И тут Млодзяк, этот европеец и инженер, просвещенный урбанист, который учился в Париже и вывез оттуда смекалку, чернявый, в костюме – раскованный, в штиблетах желтых, шевровых, новых, которые на нем очень бросались в глаза, в воротничке а-ля Словацкий и роговых очках, лишенный предрассудков, заядлый пацифист и поклонник научной Организации труда, любитель научных шуточек и анекдотов, а также анекдотов из кабаре, сказал, беря соль:
– Благодарю, Иоанна.
После чего добавил тоном просвещенного пацифиста, от которого, однако, повеяло студентом политехнического института:
– В Бразилии сбрасывают в воду соль бочками, а у нас она по шести грошей за грамм. Политики! Мы, специалисты. Перестройка мира. Лига Наций.
И тогда инженерша Млодзяк глубоко вздохнула и сказала интеллигентно, вглядываясь в лучшее завтра и стеклянные дома Жеромского[32], памятуя о традициях борьбы Польши вчерашней и устремляясь к Польше завтрашней.
– Зута, кто этот мальчик, с которым ты сегодня шла из школы? Если не хочешь, можешь не отвечать. Ты же знаешь, я тебя ни в чем не ограничиваю.
Барышня Млодзяк равнодушно прожевала кусочек хлеба.
– Не знаю, – ответила.
– Не знаешь? – удовлетворенно отозвалась мать.
– Он меня подцепил, – сказала гимназистка.
– Подцепил? – спросил Млодзяк. Собственно, спросил он машинально. Но уже сам вопрос осложнял дело и был истолкован как выражение старомодного отцовского недовольства. И потому инженерша вступилась.
– А что тут удивительного? – воскликнула инженерша, пожалуй, однако, с чрезмерной развязностью. – Он ее подцепил – великое дело! Пусть цепляет! Зута, а может, ты с ним условилась о свидании? Превосходно! Может, ты хочешь поехать с ним на байдарках на целый день? А может, хочешь отправиться на уик-энд и не возвращаться на ночь? В таком случае не возвращайся, – услужливо согласилась она, – не возвращайся смело! А может, ты хочешь поехать без денег, может, хочешь, чтобы он за тебя платил, а может, сама предпочитаешь за него платить, чтобы он был на твоем содержании, тогда я дам тебе денег! Но вы скорее всего обойдетесь и без денег, а? – надменно воскликнула она, напирая всем телом на стол.
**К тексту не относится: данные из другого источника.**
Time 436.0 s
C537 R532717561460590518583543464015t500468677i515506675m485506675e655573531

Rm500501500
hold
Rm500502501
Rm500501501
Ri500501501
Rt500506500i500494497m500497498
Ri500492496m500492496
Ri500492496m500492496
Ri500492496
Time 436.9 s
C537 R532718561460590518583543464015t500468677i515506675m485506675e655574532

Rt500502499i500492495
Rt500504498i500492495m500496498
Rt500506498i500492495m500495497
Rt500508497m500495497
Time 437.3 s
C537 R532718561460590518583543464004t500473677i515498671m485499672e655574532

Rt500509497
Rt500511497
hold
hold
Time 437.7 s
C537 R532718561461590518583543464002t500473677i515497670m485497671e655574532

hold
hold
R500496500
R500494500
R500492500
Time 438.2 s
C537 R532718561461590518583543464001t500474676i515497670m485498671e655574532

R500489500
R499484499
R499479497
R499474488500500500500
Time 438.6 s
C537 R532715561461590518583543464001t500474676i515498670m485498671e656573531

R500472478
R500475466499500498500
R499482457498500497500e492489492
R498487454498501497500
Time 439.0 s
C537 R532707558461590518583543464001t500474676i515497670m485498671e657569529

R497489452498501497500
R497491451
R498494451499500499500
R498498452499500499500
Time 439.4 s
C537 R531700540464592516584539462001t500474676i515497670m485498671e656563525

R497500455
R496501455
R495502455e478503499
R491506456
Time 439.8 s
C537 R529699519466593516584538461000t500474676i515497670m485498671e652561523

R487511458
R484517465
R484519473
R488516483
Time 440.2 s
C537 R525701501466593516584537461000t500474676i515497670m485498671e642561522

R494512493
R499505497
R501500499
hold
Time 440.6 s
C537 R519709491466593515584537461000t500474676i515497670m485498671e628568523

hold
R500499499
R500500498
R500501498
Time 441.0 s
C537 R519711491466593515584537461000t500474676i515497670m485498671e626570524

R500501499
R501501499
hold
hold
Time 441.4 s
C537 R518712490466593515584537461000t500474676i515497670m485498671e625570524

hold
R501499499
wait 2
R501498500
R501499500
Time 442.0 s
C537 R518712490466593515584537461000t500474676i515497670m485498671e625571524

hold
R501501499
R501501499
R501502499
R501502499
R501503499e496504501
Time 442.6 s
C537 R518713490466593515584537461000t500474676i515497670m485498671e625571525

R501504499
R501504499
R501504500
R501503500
Инженерша и в самом деле несколько зарапортовалась, дочка, однако, ловко увернулась от матери, которая чересчур уж откровенно вознамерилась покрасоваться за ее счет.
– Ладно, ладно, мама, – отмахнулась дочь, отодвигая недоеденную котлетку, ибо рубленое мясо было ейне к лицу – слишком оно рыхлое, легковесное какое-то. Современная была очень осторожна с родителями, никогда не подпускала их к себе слишком близко.